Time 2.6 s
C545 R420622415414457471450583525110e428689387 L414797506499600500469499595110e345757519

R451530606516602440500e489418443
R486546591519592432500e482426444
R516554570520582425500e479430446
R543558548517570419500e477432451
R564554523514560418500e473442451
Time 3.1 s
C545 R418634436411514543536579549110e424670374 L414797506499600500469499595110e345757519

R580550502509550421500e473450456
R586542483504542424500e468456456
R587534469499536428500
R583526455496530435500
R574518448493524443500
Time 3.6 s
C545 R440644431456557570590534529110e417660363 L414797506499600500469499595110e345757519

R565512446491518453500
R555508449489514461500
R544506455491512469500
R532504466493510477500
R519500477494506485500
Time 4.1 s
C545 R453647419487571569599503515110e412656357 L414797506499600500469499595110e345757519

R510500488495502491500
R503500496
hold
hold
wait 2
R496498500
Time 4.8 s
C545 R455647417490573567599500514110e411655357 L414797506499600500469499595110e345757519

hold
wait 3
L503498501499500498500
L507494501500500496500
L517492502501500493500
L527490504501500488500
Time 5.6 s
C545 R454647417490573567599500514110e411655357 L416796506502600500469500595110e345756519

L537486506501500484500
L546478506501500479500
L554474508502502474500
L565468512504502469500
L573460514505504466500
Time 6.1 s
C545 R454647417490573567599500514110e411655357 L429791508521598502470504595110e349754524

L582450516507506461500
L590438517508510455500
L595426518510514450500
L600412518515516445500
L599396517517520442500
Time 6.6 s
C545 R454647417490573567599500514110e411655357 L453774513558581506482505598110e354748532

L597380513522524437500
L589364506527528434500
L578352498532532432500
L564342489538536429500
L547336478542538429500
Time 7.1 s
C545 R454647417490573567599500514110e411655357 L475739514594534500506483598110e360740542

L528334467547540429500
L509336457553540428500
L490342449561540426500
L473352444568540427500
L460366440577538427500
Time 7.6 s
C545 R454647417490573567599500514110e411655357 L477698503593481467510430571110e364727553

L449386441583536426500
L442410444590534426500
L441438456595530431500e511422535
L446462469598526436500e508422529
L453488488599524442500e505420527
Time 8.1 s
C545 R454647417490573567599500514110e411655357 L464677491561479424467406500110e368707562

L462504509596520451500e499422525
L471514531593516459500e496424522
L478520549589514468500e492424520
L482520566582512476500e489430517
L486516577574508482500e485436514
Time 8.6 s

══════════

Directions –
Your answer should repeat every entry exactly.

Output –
Time 2.6 s
C545 R420622415414457471450583525110e428689387 L414797506499600500469499595110e345757519

R451530606516602440500e489418443
R486546591519592432500e482426444
R516554570520582425500e479430446
R543558548517570419500e477432451
R564554523514560418500e473442451
Time 3.1 s
C545 R418634436411514543536579549110e424670374 L414797506499600500469499595110e345757519

R580550502509550421500e473450456
R586542483504542424500e468456456
R587534469499536428500
R583526455496530435500
R574518448493524443500
Time 3.6 s
C545 R440644431456557570590534529110e417660363 L414797506499600500469499595110e345757519

R565512446491518453500
R555508449489514461500
R544506455491512469500
R532504466493510477500
R519500477494506485500
Time 4.1 s
C545 R453647419487571569599503515110e412656357 L414797506499600500469499595110e345757519

R510500488495502491500
R503500496
hold
hold
wait 2
R496498500
Time 4.8 s
C545 R455647417490573567599500514110e411655357 L414797506499600500469499595110e345757519

hold
wait 3
L503498501499500498500
L507494501500500496500
L517492502501500493500
L527490504501500488500
Time 5.6 s
C545 R454647417490573567599500514110e411655357 L416796506502600500469500595110e345756519

L537486506501500484500
L546478506501500479500
L554474508502502474500
L565468512504502469500
L573460514505504466500
Time 6.1 s
C545 R454647417490573567599500514110e411655357 L429791508521598502470504595110e349754524

L582450516507506461500
L590438517508510455500
L595426518510514450500
L600412518515516445500
L599396517517520442500
Time 6.6 s
C545 R454647417490573567599500514110e411655357 L453774513558581506482505598110e354748532

L597380513522524437500
L589364506527528434500
L578352498532532432500
L564342489538536429500
L547336478542538429500
Time 7.1 s
C545 R454647417490573567599500514110e411655357 L475739514594534500506483598110e360740542

L528334467547540429500
L509336457553540428500
L490342449561540426500
L473352444568540427500
L460366440577538427500
Time 7.6 s
C545 R454647417490573567599500514110e411655357 L477698503593481467510430571110e364727553

L449386441583536426500
L442410444590534426500
L441438456595530431500e511422535
L446462469598526436500e508422529
L453488488599524442500e505420527
Time 8.1 s
C545 R454647417490573567599500514110e411655357 L464677491561479424467406500110e368707562

L462504509596520451500e499422525
L471514531593516459500e496424522
L478520549589514468500e492424520
L482520566582512476500e489430517
L486516577574508482500e485436514
Time 8.6 s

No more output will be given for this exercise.